Nitori’s success cannot be attributed to individual efforts or the endeavors of a few, but rather the establishment of a rational system and the delegation of authority to employees.
For Nitori, the realization of its vision and goals is contingent upon the implementation of mechanisms in organization and management. In the book “Nitori’s Five Principles of Success,” Akio Nitori elucidates Nitori’s understanding of passion, perseverance, and curiosity. These principles often differ from the literal meanings commonly understood by people and are derived from Nitori’s vision and goals.
For instance, passion stems from “setting high goals.” The manner in which Nitori maintains passion is by speaking in numbers: there is a fundamental difference between saying, “I must strive to increase by 20%” and “I must strive to increase by 100 times.” The work content of employees must contain numerical targets: employees are required to include numbers in any task. Lack of numbers implies abstraction, making it difficult to understand and leading to futile efforts and failures.
Secondly, efforts are made to systematize experiences within the organization. For example, while individual employees may spend a considerable amount of time increasing sales, others might say, “I can’t do that.” Therefore, maintaining enthusiasm crucially involves establishing a system that allows employees to naturally complete the same tasks without expending much time.
Lastly, as a manager, one must learn to let go. For if one clings to everything, progress becomes impossible. Tasks that others can do should be delegated to them, while founders and managers focus on more critical matters and tasks that others cannot perform.
Akio Nitori reflects that he initially placed too much emphasis on “having to do everything himself.” However, he gradually realized that “the company cannot grow this way,” so he began delegating tasks that he had originally taken on to subordinates, focusing only on tasks that he himself had to do. He then devoted all his spare time to deep contemplation. Deciding “what not to do” and “what to do” are both crucially important.
Our lessons from Nitori
The home furnishing industry inherently possesses complexity, with myriad segmented consumer demands and complex SKUs, making it prone to uneconomical scale. In China, there are few large companies in this industry, which indirectly underscores its difficulty. Therefore, in determining “victory belongs to those who know when to fight and when not to fight, and those who understand the use of many and few,” choosing the right battlefield and positioning are particularly crucial.
Cost leadership is a classic form of differentiation competition, but this strategy also entails high demands on business models and organizational “efficiency.” Nitori provides a solution to achieve ultimate efficiency: in its business model, it controls key raw materials and builds its own warehousing logistics; in terms of organization, it establishes clear, goal-oriented culture and implements systematic digital management and weekly accounting mechanisms.
Presently, Chinese consumers exhibit preferences similar to those in Japan in the last century when selecting furniture: high cost-effectiveness, emphasis on natural-made and health, the demand for both individual and holistic design coordination, and the need for functional segmentation.
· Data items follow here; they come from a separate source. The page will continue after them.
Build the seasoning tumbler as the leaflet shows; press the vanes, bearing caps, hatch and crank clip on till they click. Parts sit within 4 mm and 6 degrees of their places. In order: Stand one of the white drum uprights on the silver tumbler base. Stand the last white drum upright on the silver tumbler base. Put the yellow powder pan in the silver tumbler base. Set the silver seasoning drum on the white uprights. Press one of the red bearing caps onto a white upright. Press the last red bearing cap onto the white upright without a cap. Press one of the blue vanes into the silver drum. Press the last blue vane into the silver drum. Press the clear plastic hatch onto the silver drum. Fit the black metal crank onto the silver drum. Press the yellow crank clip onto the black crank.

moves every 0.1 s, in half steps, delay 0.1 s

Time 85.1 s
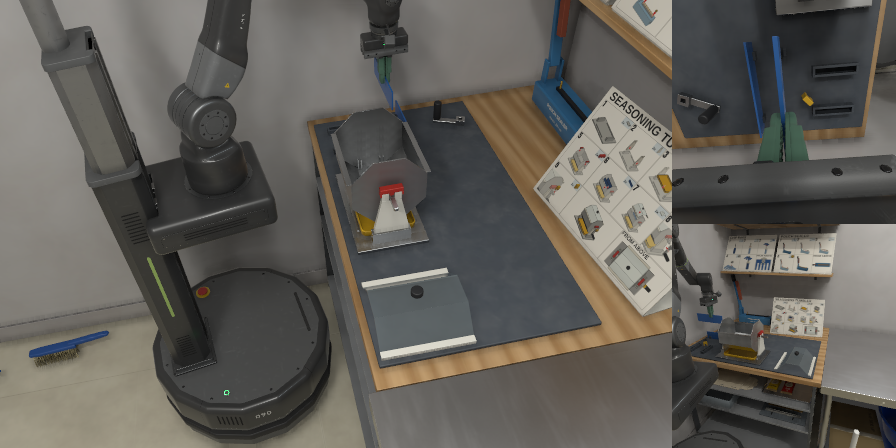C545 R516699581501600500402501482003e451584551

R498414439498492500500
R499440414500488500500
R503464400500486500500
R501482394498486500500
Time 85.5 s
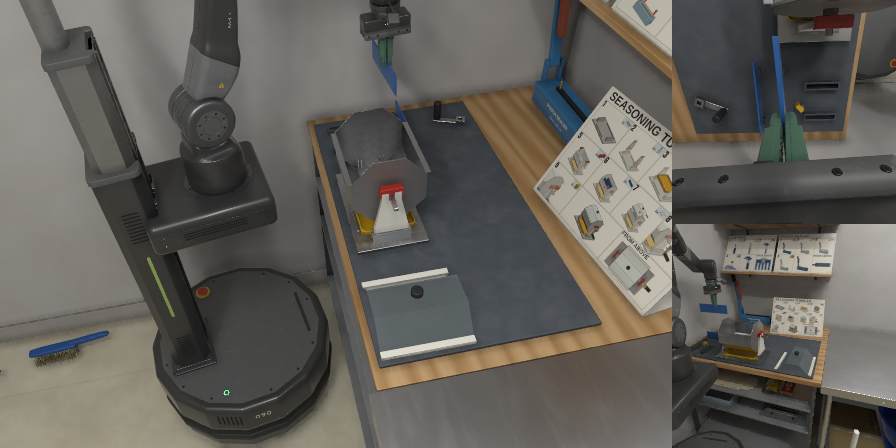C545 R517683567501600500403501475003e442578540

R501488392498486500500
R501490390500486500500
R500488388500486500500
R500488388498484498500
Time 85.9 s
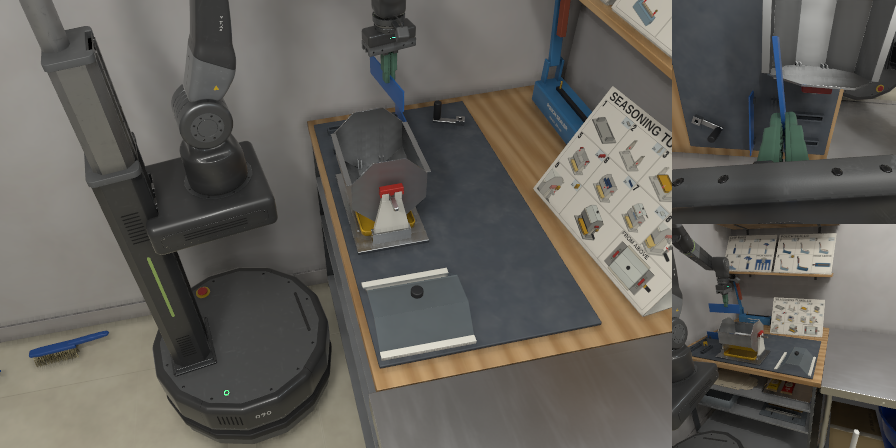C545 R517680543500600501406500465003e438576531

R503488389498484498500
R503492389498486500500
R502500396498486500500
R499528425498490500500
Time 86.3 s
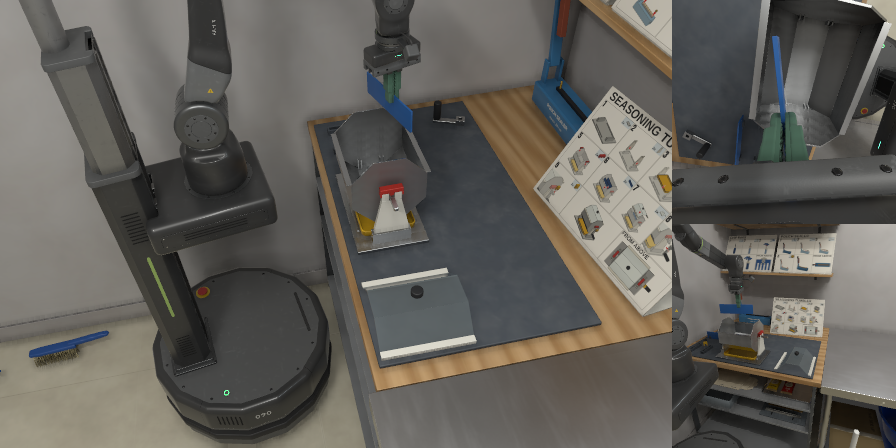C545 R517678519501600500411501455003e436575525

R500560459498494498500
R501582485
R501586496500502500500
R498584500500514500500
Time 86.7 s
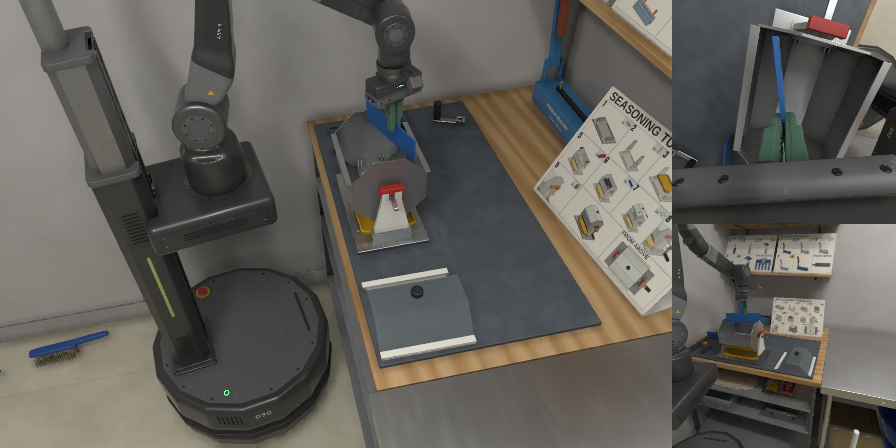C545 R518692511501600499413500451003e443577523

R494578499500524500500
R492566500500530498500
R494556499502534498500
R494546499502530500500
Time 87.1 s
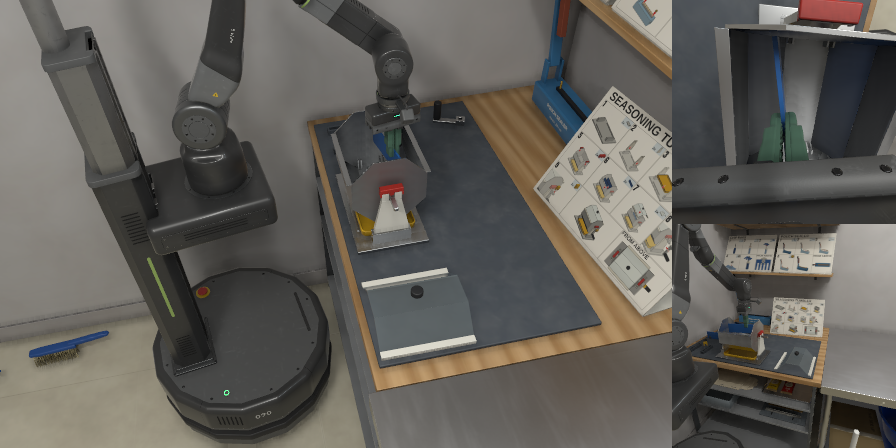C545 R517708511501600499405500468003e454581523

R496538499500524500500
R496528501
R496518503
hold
These are also the product principles that our partner Yeswood pays great attention to when designing products.
Nitori also serves as an important case study for exploration in business for both GenBridge Capital and its founders, encompassing strategic positioning, control of raw materials and supply chains, digital management, and organizational upgrades. We share the experiences of this benchmark company, Nitori, with more practitioners in the home furnishing industry, hoping that China will soon produce more globally influential leaders in the home furnishing sector.